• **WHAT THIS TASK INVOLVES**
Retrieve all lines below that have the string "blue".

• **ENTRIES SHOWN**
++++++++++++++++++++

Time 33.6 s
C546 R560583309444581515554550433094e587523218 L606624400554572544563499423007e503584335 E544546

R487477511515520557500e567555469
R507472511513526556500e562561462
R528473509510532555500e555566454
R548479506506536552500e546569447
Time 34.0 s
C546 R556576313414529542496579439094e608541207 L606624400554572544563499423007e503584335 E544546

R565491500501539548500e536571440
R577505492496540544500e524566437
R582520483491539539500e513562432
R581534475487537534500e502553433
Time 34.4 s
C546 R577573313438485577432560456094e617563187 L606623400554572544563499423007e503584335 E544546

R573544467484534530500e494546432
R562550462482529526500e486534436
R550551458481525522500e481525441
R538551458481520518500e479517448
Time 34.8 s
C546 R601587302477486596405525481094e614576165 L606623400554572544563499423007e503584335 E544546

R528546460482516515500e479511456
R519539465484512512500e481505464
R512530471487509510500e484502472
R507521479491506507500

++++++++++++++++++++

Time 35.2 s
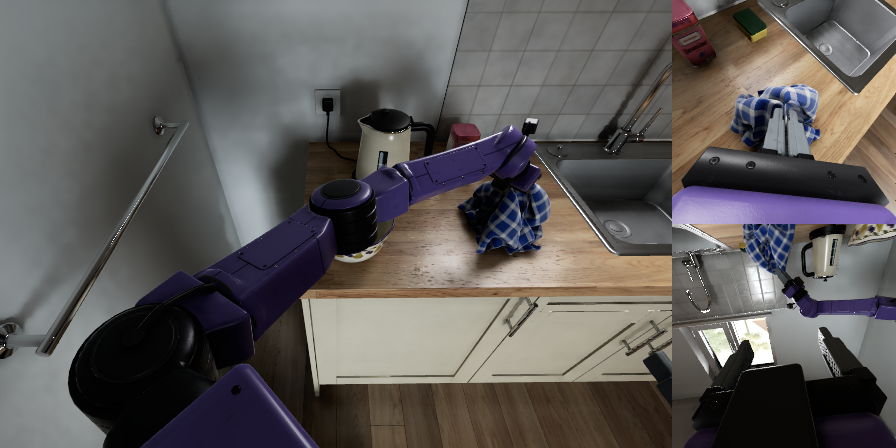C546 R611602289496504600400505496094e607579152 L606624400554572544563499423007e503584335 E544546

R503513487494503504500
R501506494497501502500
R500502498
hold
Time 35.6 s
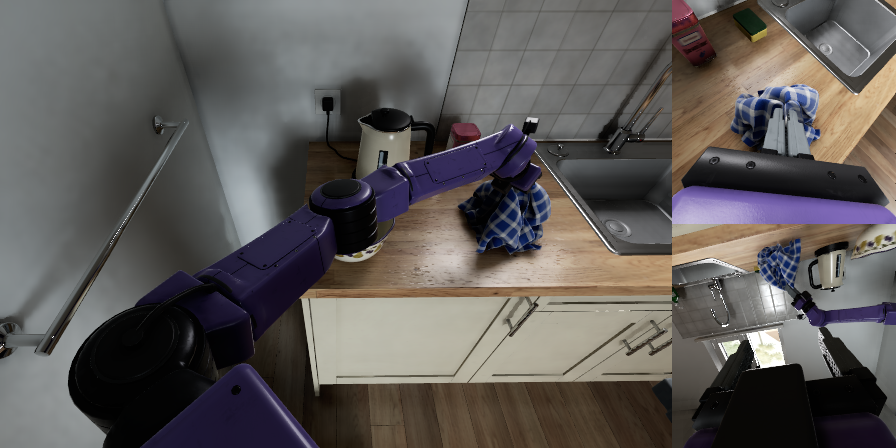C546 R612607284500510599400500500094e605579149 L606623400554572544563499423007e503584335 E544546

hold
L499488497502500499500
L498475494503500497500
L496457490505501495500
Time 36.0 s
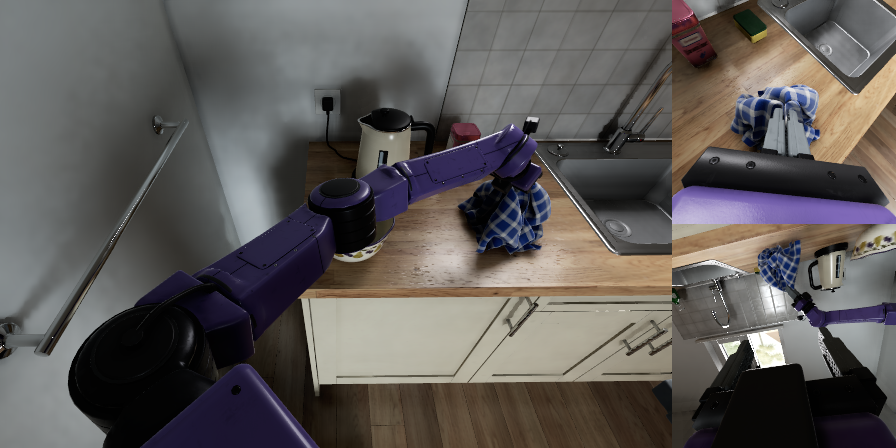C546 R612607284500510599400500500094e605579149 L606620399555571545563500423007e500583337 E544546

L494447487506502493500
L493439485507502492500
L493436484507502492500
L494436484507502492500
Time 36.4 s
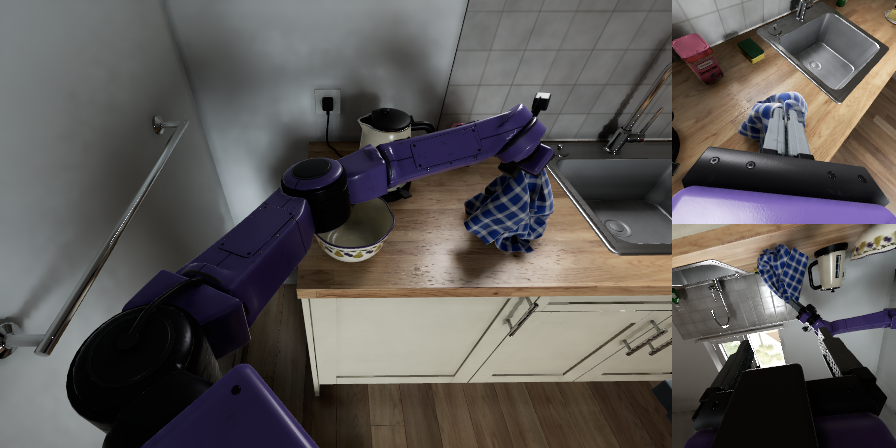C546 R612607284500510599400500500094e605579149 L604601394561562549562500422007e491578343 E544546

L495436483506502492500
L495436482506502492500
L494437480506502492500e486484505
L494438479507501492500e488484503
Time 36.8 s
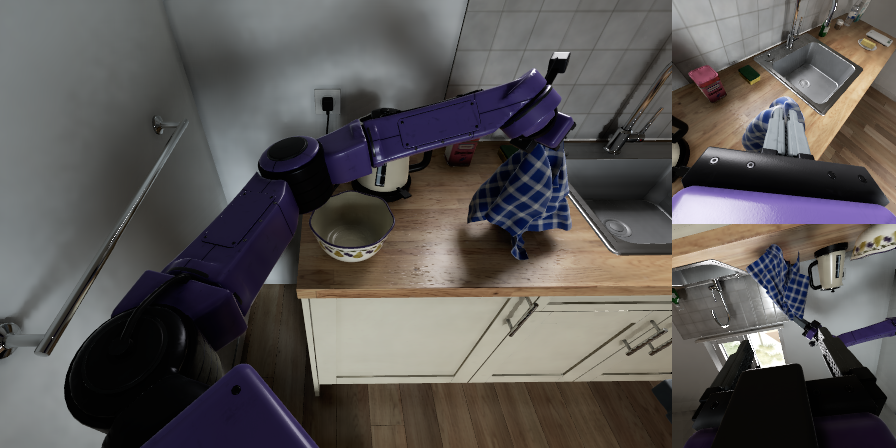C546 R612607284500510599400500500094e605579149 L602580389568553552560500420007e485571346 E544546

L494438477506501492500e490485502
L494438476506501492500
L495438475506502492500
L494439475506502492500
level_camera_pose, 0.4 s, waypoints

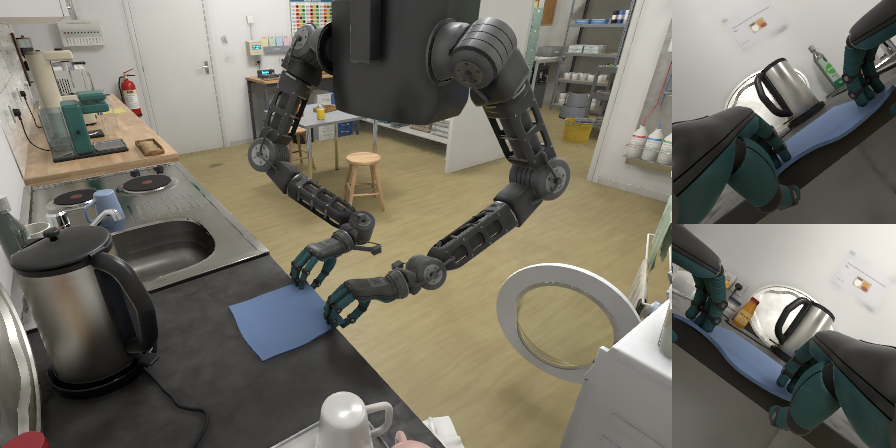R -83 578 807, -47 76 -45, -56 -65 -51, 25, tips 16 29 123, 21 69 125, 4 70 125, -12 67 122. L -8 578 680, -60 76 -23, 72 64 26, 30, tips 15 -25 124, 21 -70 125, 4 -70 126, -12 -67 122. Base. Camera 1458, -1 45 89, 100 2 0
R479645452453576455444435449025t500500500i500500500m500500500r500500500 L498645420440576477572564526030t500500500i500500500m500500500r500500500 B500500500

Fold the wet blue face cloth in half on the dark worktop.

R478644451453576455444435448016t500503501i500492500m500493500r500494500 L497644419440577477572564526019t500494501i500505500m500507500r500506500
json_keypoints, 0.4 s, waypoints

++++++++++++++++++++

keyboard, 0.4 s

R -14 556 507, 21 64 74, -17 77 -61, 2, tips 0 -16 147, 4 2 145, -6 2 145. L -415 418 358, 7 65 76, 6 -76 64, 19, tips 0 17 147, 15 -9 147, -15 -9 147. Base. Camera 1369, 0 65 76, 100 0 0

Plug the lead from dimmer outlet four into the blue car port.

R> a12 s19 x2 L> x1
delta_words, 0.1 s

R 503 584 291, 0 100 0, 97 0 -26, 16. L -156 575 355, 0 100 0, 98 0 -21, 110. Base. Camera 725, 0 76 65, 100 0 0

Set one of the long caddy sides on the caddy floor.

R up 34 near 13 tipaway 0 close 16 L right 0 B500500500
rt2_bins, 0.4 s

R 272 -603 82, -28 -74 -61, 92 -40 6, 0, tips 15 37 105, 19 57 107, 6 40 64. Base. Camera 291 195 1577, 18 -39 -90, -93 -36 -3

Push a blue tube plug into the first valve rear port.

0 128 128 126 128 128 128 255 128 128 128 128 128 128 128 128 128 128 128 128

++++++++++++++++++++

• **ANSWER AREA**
Fold the wet blue face cloth in half on the dark worktop.
Plug the lead from dimmer outlet four into the blue car port.
Push a blue tube plug into the first valve rear port.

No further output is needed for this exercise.